K × n_subjects predict calls per IMP run. For warfarin (32 subjects) with K=2000 this is ≈ 64k predicts — seconds to a minute on a typical laptop. The cost is linear in K and trivially parallel over subjects (uses the same Rayon worker pool as the inner loop).

Output

In the CLI:

--- Importance Sampling (marginal log-likelihood) ---
  -2 log L (IS): 1284.52  (MC SE = 0.41, K = 2000, ν = 5)
  ESS / K: min = 0.18, median = 0.62
  Low-ESS subjects (3): 12=0.18, 27=0.21, 34=0.22

In the fit YAML:

importance_sampling:
  minus2_log_likelihood: 1284.524300
  mc_standard_error: 0.412700
  n_samples: 2000
  proposal_df: 5.0000
  ess_min: 0.1800
  ess_median: 0.6200
  kappa_treatment: marginalized  # or not_applicable if no IOV
  low_ess_subjects:
    - id: "12"
      ess_fraction: 0.1800
    - id: "27"
      ess_fraction: 0.2100
    - id: "34"
      ess_fraction: 0.2200

The Rust FitResult.importance_sampling field carries the same data typed as Option<ImportanceSamplingResult>.

NONMEM comparison

ferx’s estimating imp is validated against NONMEM 7.5.1 METHOD=IMP on the warfarin example (10-subject extract, data/warfarin.csv). Both engines are warm-started from a FOCE/FOCEI pass (ferx methods = [focei, imp]; NONMEM $EST METHOD=COND INTERACTION$EST METHOD=IMP INTERACTION NITER=100 ISAMPLE=1000 SEED=12345, control stream tests/nonmem/warfarin_imp.ctl).
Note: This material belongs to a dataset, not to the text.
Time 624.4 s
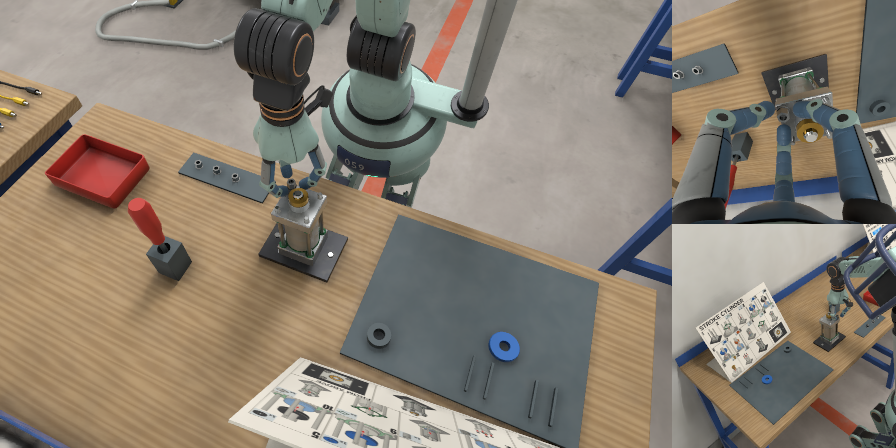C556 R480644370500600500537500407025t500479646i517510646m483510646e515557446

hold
Parameter NONMEM METHOD=IMP ferx [focei, imp]
TVCL 0.1264 0.1327
TVV 7.723 7.737
TVKA 0.8857 0.811
ω²(CL) 0.0304 0.0286
ω²(V) 0.0096 0.0096
ω²(KA) 0.3405 0.336
σ (SD) 0.0105 0.0106
IMP marginal −2 log L −285.69 −285.93 ± 0.07
Laplace ofv (−286.00 at COND) −286.00

Both engines start from the same FOCEI basin (NONMEM METHOD=COND OFV −286.00, identical to ferx’s FOCEI). NONMEM’s IMP MCEM then drifts slightly off it toward the importance-sampled marginal optimum (TVKA up to 0.886), while ferx’s warm-started IMP holds near the FOCEI optimum — both stable and agreeing within the cross-engine + Monte-Carlo margin. TVKA is the least-identified parameter on this small extract (ETA_KA variance ≈ 0.34, high shrinkage); CL/V and the variance components agree to a few percent.

Compare like with like: NONMEM’s reported IMP #OBJV (−285.69) is the importance-sampling marginal −2 log L, so the matching ferx number is importance_sampling.minus2_log_likelihood (−285.93 ± 0.07), not ferx’s Laplace ofv (−286.00, which instead coincides with NONMEM’s COND OBJ). The small residual gap is the parameter-estimate difference (ferx’s TVKA sits a little below NONMEM’s), not an OFV-definition difference — both objectives drop the same Nobs·log(2π) constant (NONMEM “WITHOUT CONSTANT”). The cross-check lives in tests/warfarin_imp_nonmem.rs.

See also

  • SAEM — common upstream stage for methods = [saem, imp].
  • SIR — a different importance-sampling-flavoured procedure that targets parameter uncertainty (CIs on θ/Ω/σ), not the marginal likelihood. The name overlap is unfortunate; the two methods are unrelated in goal and implementation.